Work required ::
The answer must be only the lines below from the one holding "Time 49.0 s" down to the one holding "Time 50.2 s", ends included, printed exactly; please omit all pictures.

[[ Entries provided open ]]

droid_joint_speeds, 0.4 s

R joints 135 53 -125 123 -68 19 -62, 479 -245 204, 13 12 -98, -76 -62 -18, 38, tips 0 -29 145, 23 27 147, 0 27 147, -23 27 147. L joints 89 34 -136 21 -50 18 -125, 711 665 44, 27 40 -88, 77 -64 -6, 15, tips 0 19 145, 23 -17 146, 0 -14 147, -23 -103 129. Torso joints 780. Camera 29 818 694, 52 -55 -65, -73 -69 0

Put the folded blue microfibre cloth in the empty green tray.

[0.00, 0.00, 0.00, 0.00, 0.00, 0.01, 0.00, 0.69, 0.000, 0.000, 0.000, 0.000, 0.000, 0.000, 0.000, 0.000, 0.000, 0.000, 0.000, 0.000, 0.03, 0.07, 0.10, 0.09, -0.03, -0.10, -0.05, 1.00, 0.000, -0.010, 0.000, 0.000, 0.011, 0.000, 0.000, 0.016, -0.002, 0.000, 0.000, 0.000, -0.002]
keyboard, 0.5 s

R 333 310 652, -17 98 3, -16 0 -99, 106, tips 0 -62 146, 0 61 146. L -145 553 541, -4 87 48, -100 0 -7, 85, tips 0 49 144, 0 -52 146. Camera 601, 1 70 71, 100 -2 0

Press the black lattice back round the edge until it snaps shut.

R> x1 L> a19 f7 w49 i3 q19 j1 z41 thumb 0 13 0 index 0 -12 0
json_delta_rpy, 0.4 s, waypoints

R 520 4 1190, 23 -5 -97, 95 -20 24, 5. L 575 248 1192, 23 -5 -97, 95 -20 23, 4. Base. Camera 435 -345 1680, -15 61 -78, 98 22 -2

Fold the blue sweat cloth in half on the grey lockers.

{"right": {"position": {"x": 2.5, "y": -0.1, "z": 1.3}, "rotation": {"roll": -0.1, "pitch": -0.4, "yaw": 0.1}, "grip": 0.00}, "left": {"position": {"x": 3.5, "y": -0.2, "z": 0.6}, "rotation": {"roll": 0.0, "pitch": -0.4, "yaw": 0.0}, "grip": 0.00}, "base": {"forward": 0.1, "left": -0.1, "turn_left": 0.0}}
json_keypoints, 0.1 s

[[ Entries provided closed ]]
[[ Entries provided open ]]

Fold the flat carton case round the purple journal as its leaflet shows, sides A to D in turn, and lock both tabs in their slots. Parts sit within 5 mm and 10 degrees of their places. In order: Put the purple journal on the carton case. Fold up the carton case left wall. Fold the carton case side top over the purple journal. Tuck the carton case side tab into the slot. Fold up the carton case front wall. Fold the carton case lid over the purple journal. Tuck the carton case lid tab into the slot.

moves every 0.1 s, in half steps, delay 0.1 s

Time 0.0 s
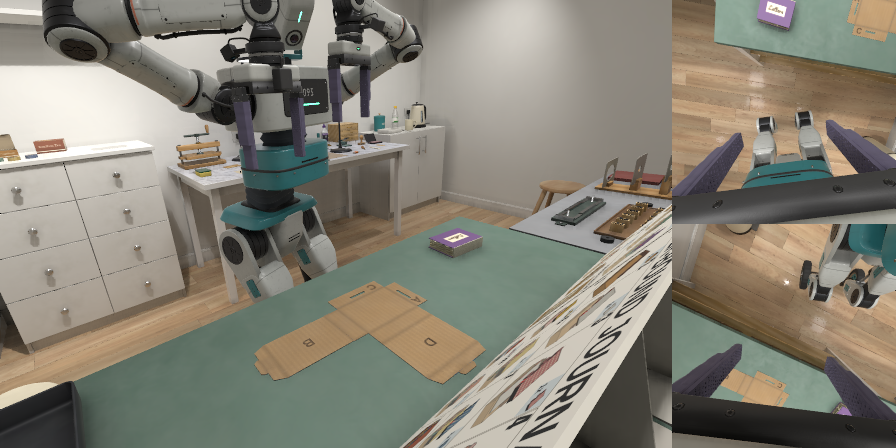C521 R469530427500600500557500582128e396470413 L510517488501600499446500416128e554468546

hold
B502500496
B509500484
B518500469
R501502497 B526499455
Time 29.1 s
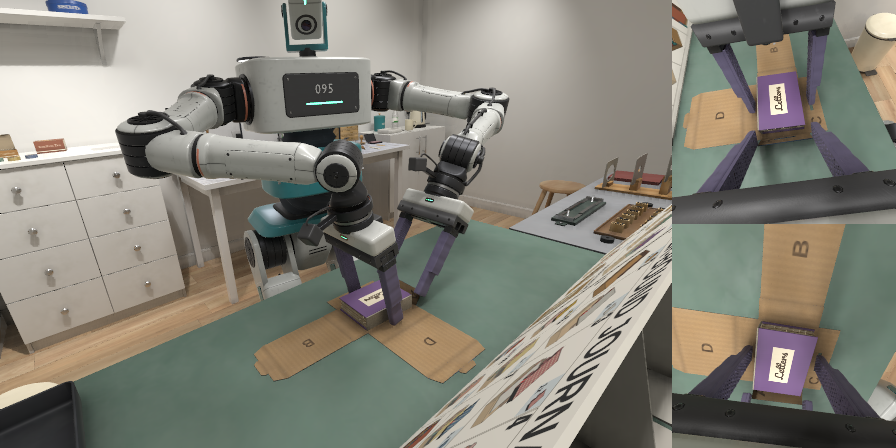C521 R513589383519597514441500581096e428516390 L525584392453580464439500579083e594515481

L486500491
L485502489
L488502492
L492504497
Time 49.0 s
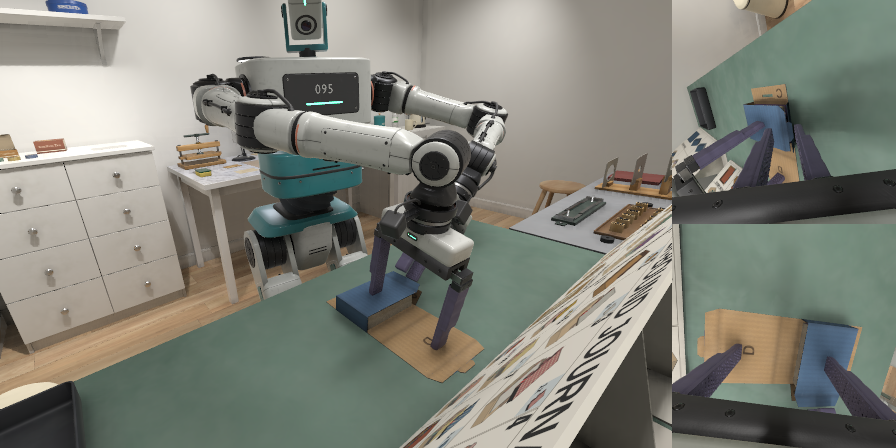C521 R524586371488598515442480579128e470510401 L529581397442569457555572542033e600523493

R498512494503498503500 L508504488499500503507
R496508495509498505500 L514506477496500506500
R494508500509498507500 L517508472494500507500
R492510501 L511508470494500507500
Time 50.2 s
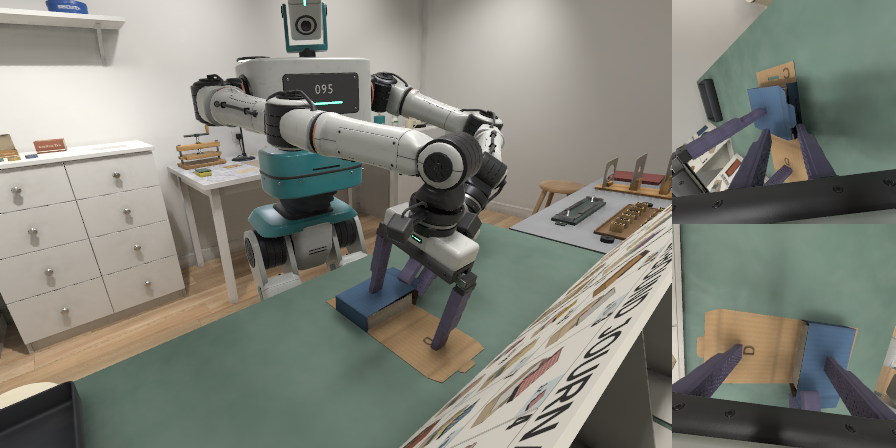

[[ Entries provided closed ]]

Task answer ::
Time 49.0 s
C521 R524586371488598515442480579128e470510401 L529581397442569457555572542033e600523493

R498512494503498503500 L508504488499500503507
R496508495509498505500 L514506477496500506500
R494508500509498507500 L517508472494500507500
R492510501 L511508470494500507500
Time 50.2 s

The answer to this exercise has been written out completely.